Transforming the XR glasses unboxing experience from a static lecture into an adaptive, multimodal conversation.
- 6 weeks -
Interaction / Visual Designer
Frontend Engineer (C#)
Motion Designer
UX Engineer
Figma, Unity (C#), GenAI (Gemini)
End-to-end OOBE interaction & visual design for XR glasses;
Front-end development in Unity on android devices
Implementation: interactive 3D animation; real-time input feedback; state machine
Multimodal Flow: Watch how the system auto-advances steps when the user successfully performs the physical gesture on the device
Despite the futuristic nature of smart glasses, the current Out-of-Box Experience (OOBE) often relies on legacy patterns. In analyzing market leaders like Meta Ray-Ban, we observed a strict reliance on mobile-first, linear checklists.
While this approach is functional, it offers minimal in-situ coaching on the device itself. Users are forced through a rigid sequence with limited adaptivity, making the experience feel like reading a digital manual.
Key Takeaway: The current standard is clear but non-conversational. This highlighted a distinct opportunity to differentiate our product by prioritizing adaptivity and immersion—shifting from a passive lecture to an active partnership.

Drawing on Lev Vygotsky’s psychological framework that learning is inherently social, we reimagined OOBE not as a tool delivery, but as a partnership.We proposed a Conversational, Adaptive OOBE. Instead of forcing users through a rigid loop, an AI Coach guides the setup dynamically.
Adaptive Flow: The system adapts to the user’s pace.

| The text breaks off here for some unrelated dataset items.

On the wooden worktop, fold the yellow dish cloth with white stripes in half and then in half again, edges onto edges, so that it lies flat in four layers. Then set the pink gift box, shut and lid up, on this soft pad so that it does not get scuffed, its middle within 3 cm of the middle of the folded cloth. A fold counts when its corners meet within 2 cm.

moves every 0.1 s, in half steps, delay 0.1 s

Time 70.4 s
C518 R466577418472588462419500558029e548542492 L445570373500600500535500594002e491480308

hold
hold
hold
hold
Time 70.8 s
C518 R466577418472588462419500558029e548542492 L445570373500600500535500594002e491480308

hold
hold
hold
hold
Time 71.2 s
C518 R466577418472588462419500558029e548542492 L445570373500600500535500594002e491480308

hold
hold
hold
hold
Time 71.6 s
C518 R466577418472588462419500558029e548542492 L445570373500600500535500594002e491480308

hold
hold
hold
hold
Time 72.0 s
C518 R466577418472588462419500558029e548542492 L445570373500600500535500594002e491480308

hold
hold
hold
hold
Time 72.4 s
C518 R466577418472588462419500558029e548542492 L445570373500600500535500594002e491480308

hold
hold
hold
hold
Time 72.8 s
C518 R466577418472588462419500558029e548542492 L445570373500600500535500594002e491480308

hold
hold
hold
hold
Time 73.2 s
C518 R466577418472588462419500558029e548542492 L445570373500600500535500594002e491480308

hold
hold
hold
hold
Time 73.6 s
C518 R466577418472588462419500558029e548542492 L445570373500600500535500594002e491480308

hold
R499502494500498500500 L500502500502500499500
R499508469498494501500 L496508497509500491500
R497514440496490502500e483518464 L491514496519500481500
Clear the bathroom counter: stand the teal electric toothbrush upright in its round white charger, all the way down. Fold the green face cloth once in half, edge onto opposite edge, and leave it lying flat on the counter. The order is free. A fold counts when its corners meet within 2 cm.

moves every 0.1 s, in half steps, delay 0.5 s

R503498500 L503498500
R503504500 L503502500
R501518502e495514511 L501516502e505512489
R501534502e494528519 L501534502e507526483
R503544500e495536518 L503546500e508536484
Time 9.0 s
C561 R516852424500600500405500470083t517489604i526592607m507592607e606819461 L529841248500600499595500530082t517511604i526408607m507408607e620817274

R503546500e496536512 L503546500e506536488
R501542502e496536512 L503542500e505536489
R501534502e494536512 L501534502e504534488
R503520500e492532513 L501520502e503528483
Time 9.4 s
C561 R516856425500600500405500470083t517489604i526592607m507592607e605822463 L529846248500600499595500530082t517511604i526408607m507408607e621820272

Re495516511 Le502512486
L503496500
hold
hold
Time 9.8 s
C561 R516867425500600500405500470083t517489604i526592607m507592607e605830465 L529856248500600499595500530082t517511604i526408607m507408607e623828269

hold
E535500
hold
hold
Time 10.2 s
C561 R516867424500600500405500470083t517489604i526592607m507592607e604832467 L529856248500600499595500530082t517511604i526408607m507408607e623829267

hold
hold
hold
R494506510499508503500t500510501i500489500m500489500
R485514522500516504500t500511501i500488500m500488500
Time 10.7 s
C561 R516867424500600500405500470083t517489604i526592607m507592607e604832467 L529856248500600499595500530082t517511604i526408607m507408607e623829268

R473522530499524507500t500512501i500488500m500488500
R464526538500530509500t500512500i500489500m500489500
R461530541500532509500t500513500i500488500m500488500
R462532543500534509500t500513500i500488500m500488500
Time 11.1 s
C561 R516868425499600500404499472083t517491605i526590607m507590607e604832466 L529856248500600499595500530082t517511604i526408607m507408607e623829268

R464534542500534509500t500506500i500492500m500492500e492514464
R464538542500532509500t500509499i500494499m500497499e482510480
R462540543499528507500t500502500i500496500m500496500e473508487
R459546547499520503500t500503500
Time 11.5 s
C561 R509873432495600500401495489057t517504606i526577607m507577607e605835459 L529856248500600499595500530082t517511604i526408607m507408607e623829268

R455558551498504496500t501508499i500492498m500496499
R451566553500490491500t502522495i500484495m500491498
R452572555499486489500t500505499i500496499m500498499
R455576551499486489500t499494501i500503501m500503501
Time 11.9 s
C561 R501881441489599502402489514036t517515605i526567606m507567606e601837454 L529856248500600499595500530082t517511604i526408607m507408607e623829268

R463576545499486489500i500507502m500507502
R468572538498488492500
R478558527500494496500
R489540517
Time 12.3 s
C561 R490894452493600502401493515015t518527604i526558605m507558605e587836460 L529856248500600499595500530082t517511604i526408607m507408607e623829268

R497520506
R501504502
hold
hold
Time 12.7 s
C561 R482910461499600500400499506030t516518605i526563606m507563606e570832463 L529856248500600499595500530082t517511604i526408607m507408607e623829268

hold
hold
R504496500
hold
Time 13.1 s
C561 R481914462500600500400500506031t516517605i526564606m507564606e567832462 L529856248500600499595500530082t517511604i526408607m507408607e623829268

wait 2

Users can skip ahead, ask for clarification, or dive deeper.
Intent Recognition: Users can ask "How do I control volume?" at any time, and the system intelligently routes them to the correct interactive tutorial.
.png)
The system orchestrates multimodal inputs to create a seamless feedback loop:
1. Voice (Gemini): Handles natural language queries and conversation.
2. Visual (Phone): Provides visual cues and 3D motion feedback.
3. Gesture (Glasses PUI): Physical inputs on the glasses trigger state changes.
Example Flow: If a user goes off-topic (e.g., "What's the weather?"), the AI provides a quick answer but gently nudges the conversation back to the tutorial context, maintaining flow without breaking immersion.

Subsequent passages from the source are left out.